Unicode locale support adds various code conversions among major codesets of many countries through iconv(1), iconv(3C), and sdtconvtool(1).

In the Solaris 9 environment, the utility geniconvtbl enables user-defined code conversions. The user-defined code conversions created with the geniconvtbl utility can be used with both iconv(1) and iconv(3). For more detail on this utility, refer to thegeniconvtbl(1) and geniconvtbl(4) man pages.
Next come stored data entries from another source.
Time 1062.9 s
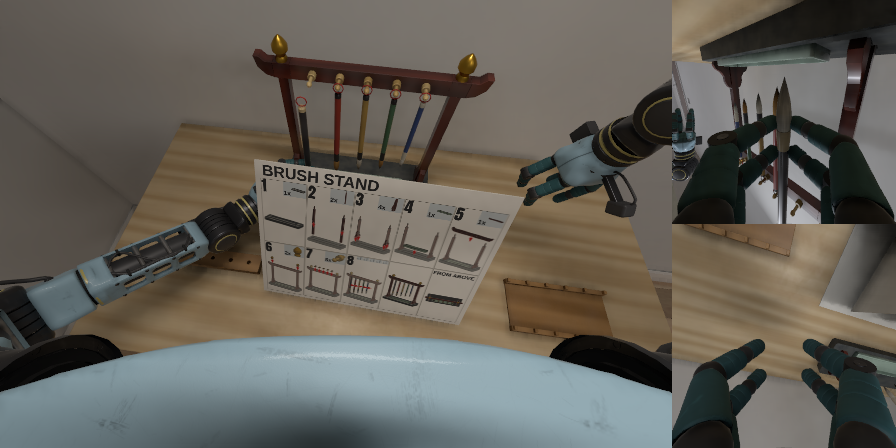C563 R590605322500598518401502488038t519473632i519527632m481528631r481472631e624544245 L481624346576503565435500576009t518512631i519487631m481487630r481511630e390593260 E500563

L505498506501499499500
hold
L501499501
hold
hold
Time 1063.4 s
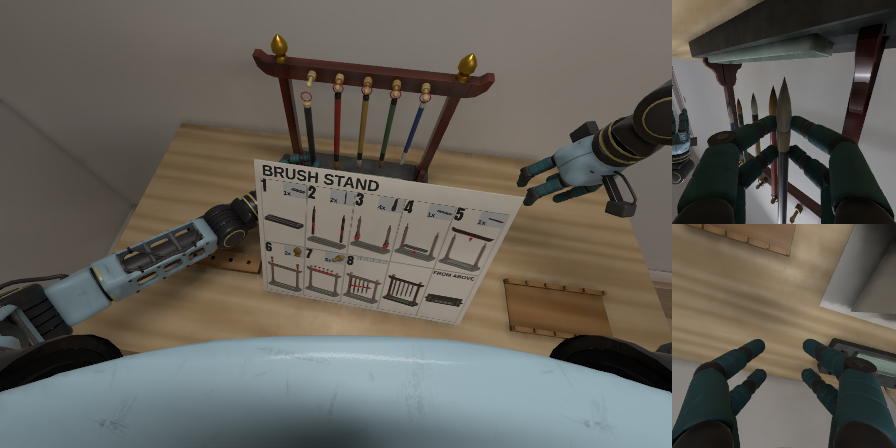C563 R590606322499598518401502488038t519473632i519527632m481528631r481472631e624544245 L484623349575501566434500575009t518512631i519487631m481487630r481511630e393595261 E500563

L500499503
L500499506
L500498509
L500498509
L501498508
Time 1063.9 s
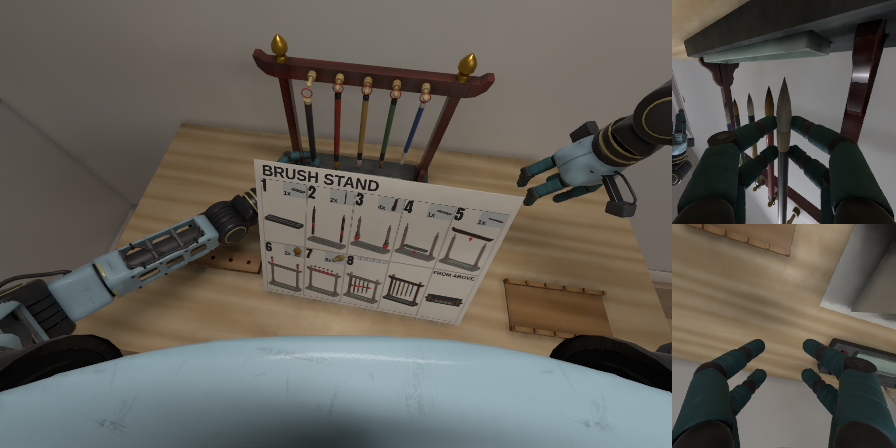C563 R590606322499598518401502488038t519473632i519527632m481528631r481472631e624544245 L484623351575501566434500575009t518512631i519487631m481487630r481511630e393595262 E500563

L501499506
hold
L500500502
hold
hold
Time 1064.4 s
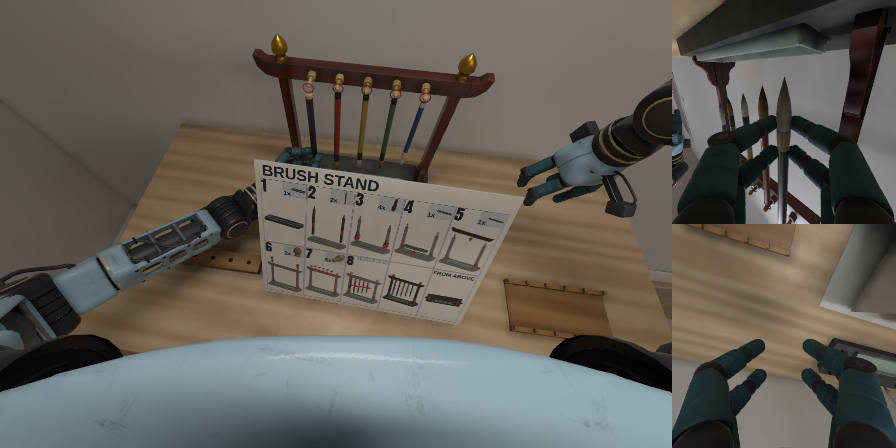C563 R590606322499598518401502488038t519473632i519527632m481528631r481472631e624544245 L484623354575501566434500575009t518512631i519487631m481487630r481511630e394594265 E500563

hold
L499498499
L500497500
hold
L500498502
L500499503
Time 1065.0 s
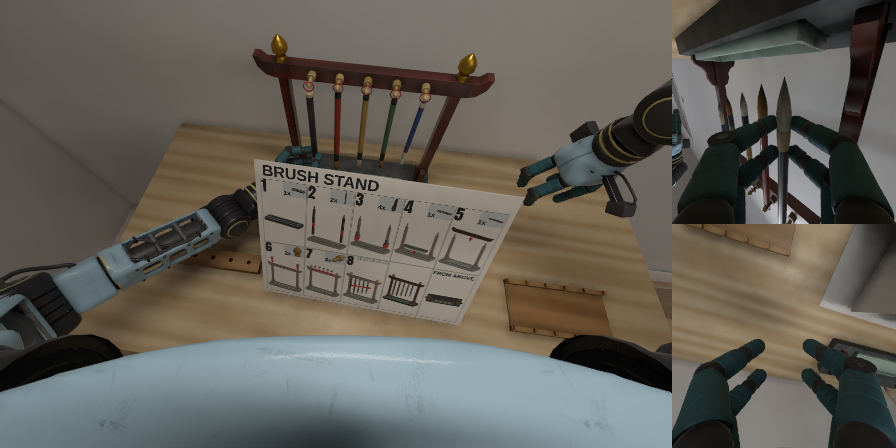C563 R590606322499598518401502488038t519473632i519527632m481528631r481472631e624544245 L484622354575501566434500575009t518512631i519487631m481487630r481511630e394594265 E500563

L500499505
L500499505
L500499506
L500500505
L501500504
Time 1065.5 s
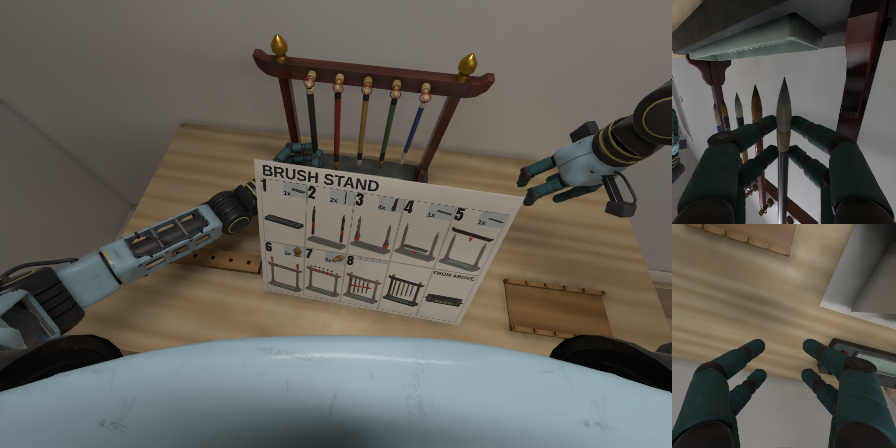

The available fromcode and tocode names that can be applied to iconv(1), iconv_open(3C), and sdtconvtool(1) are shown in the tables in Appendix A, iconv Code Conversions. For more details on iconv code conversion, see the iconv(1), iconv_open(3C), iconv (3) , iconv_close(3C ) geniconvtbl( 1 ) geniconvtbl( 4 ) and sdtconvtool(1) man pages. For more information on available code conversions, see the iconv_en_US.UTF-8(5), iconv(5), iconv_ja(5), iconv_ko(5), iconv_zh(5), and iconv_zh_TW(5) man pages. Also see Appendix A, iconv Code Conversions.

Note –

UCS-2, UCS-4, UTF-16 and UTF-32 are all Unicode/ ISO/IEC 10646 representation forms that recognize Byte Order Mark (BOM) characters defined in the Unicode 3.1 and ISO/IEC 10646-1:2000 standards if the character appears at the beginning of the character stream. Other forms, like UCS-2BE, UCS-4BE, UTF-16BE, and UTF-32BE are all fixed-width Unicode/ISO/IEC 10646 representation forms that do not recognize the BOM character and also assume big endian byte ordering. Representation forms like UCS-2LE, UCS-4LE, UTF-16LE, and UTF-32LE, on the other hand, assume little endian byte ordering. They also do not recognize the BOM character.

For associated scripts and languages of ISO8859–* and KO18–*, see http://czyborra.com/charsets/iso8869.html.